Books
Bummer, Defined
Bummer
(Soft Skull Press, 2010)
The stories of Janice Shapiro’s debut collection, Bummer, are told in a voice so natural and earnest, in sentences that so resemble the searching way we speak, you may just forget you’re reading a book. The syntax sometimes feels as if it will not hold, as if the sentences are about to come apart in mid-flight, but they don’t—they keep feeling forward, the way we all must when trying to say something important.
The stories happen to feature female characters, but they’re more about a certain kind of modern tragicomic figure, whose foolishness and smarts are too entangled for even her to tell apart. These women do their best to live life sensibly, but of course have no idea what that life would look like. They make mistakes, often man-related, and struggle, again and again, to see themselves properly to scale in the world or room or life they happen to inhabit.
Much of their befuddlement plays out via impulsive sexual encounters—with strangers in hotels, with bosses and teachers and teenagers, for money (just once)—that leave them unsure of how to feel. A lot of awkwardness ensues and a good deal of amusement at the expense of these eleven women, but this is one of those rare collections where heart and humor work in tandem, one gently nudging the other forward.
The predicaments these characters face—which form so organically out of everyday life that, thinking back, you can hardly recall how you got there—are almost always heartbreaking. A lonely middle-aged barista’s crush on a spiky-haired teenager (“Old Bean”). A pair of sisters led to believe they’ll soon have the swimming pool of their dreams (“1966”). A young woman caught up in the belief that disaffected is the only safe way to be (“Ennui”). A woman who discovers her impromptu lover has left a tip (the title story). A stay-at-home mother who secretly spends time in the middle of the day in the impeccable home of her son’s best friend—just for the relaxation it affords (“In Its Place”).
The emotional blows are usually served underhandedly, quietly. You’ll laugh aloud, or smile with the pleasure of recognizing familiar selves, but as you come to the final sentence that comedic layer often dissolves into thin air and you’re left, looking around, holding someone’s heart. These are naked, shameless stories that endear themselves to us by holding back nothing. If you knew one of these people—and you may—you’d want to help them. You’d send them a note just about every month—not just out of concern but also in order to give yourself, in the midst of your own ridiculous life, a reason to laugh.

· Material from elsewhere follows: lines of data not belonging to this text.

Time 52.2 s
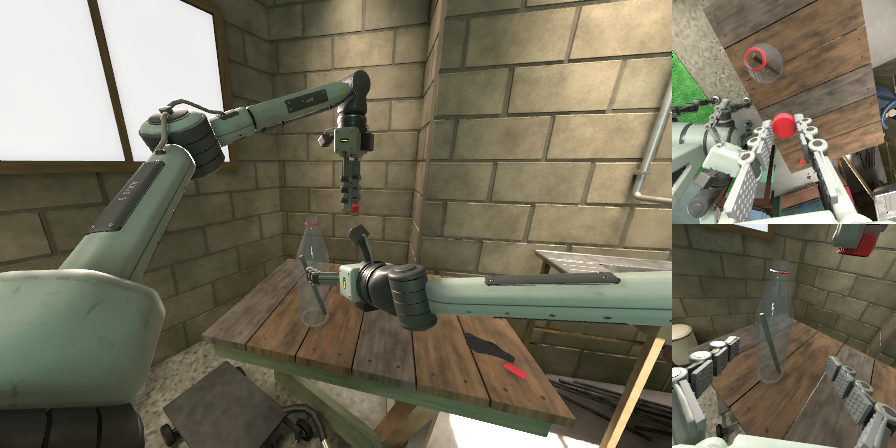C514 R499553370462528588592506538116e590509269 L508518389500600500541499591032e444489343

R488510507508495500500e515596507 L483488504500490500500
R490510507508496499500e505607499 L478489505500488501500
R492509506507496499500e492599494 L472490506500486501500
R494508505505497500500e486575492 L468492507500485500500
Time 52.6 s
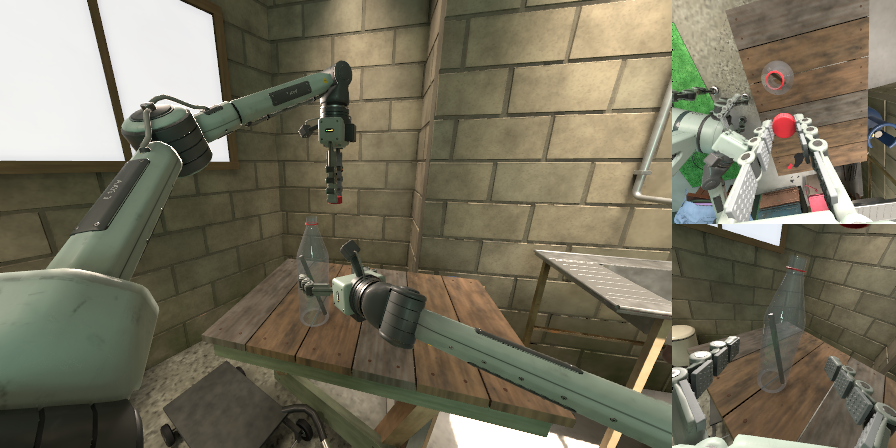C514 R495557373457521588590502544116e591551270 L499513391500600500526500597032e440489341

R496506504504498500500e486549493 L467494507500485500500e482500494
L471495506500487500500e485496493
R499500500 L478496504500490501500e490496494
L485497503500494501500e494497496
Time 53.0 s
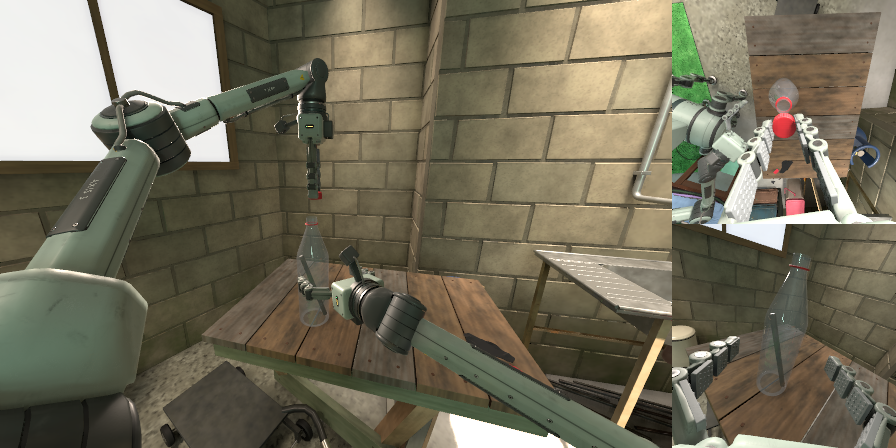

Toward the end of “Ennui” the main character lies on the ground outside a nightclub after having bumped into her ex-boyfriend and his new, violent girlfriend. “To his credit,” we’re told, “he did stop and turn back and look at me for, I’d say, a whole five seconds before he shrugged in a sheepish way and said, ‘Well, see ya around sometime,’”—and this is the kind of sad humor on which these stories run.
You have to wonder, reading these stories, whether readers have come to require this kind of delicate and beautifully managed balance of humor and personal pain—the balance perfectly captured in the collection’s one-word title. Of course this isn’t a question raised solely by these stories—nor is it a new one (see Comedy of Errors and its wake)—but it is an especially essential one for the literature of the moment. In many ways Bummer continues in a vein already well established by the likes of David Sedaris and a million other heartbreaking humorists—one in which the nastier stuff is always served with a generous portion of wit.
When I closed this book and looked again at the woman on the cover falling backward I thought: Jesus Christ, these people are falling apart—they’re really quite sad! And yet reading their stories I felt very little sadness. Maybe it’s just me, a man locked in my own manly experience, or maybe this just isn’t a very vicarious read—more something you watch than something you feel—and, if so, there’s nothing wrong with that, right?
By keeping these stories on the lesser side of embodied, by sparing us the feel of the hard pavement against our backs as a person we once loved walks away with someone new, Shapiro makes it easier for us to enjoy what isn’t, for those going through it, too enjoyable. I guess the only question I have is: Should she be doing this? Because if capable, crafty writers like her aren’t going to make us taste how bad things really can be, who will?